How should the right failure criteria be defined? You might consider a failure to be when the average response time exceeds 10 seconds, or when it fails to return a response to a request normally.

In other words, the criterion for failure is whether or not the user feels inconvenienced in the process of using the service. Once you have established the right baseline for failure, you need to define reliability. It is unrealistic to expect any service to operate without a single failure for an entire year, so when you define reliability, you are aiming for a certain percentage of user requests to be responded to within a few seconds or less over a certain period of time. With the right baseline for failure and reliability, you can set service goals, then monitor and manage them.

In this process, it is essential to clearly distinguish and recognize failures, failure phenomenon, and failure causes.

Failure vs. Failure phenomenon vs. Failure cause

Failure: The inability of a service to respond normally to user requests
Failure phenomenon
- Delayed response due to spikes in CPU usage
- Unresponsive due to process down
Cause of failure
- CPU usage spikes
  - Excessive memory usage due to certain application logic errors, frequent GCs due to running out of memory
- Unresponsiveness due to process down
  - Process Down due to Application Memory Access Violation
    - Fail-Over takes 3 minutes

4. What do I need to monitor?

You need to monitor all three: the failure, the failure phenomenon, and the cause of the failure.

Metrics to recognize failures APDEX, TPS, Average Response Time
Indicators of failure Resource usage (CPU, Memory, Network resources, etc.), Port open, Process down, etc.
Information needed to analyze the cause of the failure Logs, detailed resource usage information, and Stack information

5. Who will monitor?

Monitoring should be done by tools, not people. There are so many things that can cause failures and unreliability, and it is impossible for a human to keep an eye on all these metrics 24/7.

So what is a human to do when monitoring is left to a tool? Humans perform the act of outsourcing monitoring to tools. Tools allow you to be alerted when anomalies are found, which means you manage the alerts, track down the root cause, and take action.

6. How do I monitor?

Monitoring consists of three main steps. Defining your service goal level, identifying obstacles to achieving your goal level, and remediating the causes of those obstacles.

Step 1 - Define my service goal level.

A general rule of thumb is that a typical service should respond to user requests within 3 seconds or less 99.5% of the time, every month. In a month, that is about 3 hours and 40 minutes*.

If you have a highly available service, your target will be different. You might want to spend about 20 minutes of downtime per month. To achieve this, you need to have good service redundancy, fail-over, and staffing in place to handle issues as soon as they are recognized.
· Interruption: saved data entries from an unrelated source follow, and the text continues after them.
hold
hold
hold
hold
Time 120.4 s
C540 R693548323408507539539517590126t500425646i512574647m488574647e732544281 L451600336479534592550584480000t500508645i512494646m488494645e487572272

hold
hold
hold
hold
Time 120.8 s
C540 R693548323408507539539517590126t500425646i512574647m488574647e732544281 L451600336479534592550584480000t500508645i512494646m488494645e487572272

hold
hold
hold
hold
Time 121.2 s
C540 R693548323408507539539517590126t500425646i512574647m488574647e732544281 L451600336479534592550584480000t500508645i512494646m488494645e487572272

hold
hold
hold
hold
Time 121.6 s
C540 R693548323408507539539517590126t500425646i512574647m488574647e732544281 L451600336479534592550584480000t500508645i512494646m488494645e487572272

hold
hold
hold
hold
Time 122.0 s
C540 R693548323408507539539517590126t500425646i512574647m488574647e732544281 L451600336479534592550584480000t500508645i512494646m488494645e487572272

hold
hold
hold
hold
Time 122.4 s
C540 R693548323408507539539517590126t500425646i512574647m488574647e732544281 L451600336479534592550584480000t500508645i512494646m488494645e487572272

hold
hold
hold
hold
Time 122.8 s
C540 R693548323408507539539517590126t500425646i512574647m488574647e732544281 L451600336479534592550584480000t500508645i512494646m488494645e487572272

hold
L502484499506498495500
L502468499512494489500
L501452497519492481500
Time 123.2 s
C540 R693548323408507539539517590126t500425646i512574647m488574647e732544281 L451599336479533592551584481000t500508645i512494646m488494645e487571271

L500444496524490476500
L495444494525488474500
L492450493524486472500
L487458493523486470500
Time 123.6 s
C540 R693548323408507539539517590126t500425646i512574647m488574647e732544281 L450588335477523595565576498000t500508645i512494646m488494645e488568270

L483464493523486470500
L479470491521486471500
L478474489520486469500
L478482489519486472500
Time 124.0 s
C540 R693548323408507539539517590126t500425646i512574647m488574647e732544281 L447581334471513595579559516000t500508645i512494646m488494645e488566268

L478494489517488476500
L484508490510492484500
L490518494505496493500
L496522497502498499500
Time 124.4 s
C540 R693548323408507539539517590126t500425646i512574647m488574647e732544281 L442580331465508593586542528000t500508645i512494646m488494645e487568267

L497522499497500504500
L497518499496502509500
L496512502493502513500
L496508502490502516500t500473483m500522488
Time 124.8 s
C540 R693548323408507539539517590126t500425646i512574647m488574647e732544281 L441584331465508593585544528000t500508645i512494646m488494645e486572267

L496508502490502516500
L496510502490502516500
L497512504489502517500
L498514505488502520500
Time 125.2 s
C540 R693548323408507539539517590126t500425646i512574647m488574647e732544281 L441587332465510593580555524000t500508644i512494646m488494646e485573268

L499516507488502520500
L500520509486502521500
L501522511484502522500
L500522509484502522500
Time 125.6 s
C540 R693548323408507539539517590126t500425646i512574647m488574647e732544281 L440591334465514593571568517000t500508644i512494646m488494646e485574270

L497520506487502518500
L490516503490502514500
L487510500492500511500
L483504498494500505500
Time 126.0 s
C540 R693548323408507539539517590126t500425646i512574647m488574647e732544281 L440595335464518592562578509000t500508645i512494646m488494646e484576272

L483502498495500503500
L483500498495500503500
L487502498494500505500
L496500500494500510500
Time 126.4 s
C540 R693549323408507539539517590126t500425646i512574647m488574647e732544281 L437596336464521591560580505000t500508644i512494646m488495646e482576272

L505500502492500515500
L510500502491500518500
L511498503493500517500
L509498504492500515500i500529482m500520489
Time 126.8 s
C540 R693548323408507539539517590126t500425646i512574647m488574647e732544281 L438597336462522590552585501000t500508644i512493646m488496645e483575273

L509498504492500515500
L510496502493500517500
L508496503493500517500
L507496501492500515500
If you are running a small, SMB operation, I do not recommend aiming for 99.95% uptime, because realistically, you are not going to get there. I recommend defining your goal around 99.5%.

Considerations should be based on system and staffing limitations. Also, when defining service goals, keep the criteria as simple as possible. It is never too late to add additional criteria after the service has matured.

Step 2 - Identify obstacles to achieving the target level.

There are a number of things that could be getting in the way. Maybe queries are slowing down, or maybe your user influx itself is peaking at certain times of day, causing a delay in response time. You will need to find the most likely culprits and start eliminating them one by one, starting with the highest priority. If you are using a monitoring tool, you can utilize alert occurrence history or transaction statistics.

Step 3 - Remediate the cause of the interruption.

Fix program errors, redistribute server resources, and remediate the cause of the perceived obstruction.

At this stage, you must distinguish between the phenomenon and the cause.

Example 1) Phenomenon: High CPU usage
Cause: Which process? Where is the application source?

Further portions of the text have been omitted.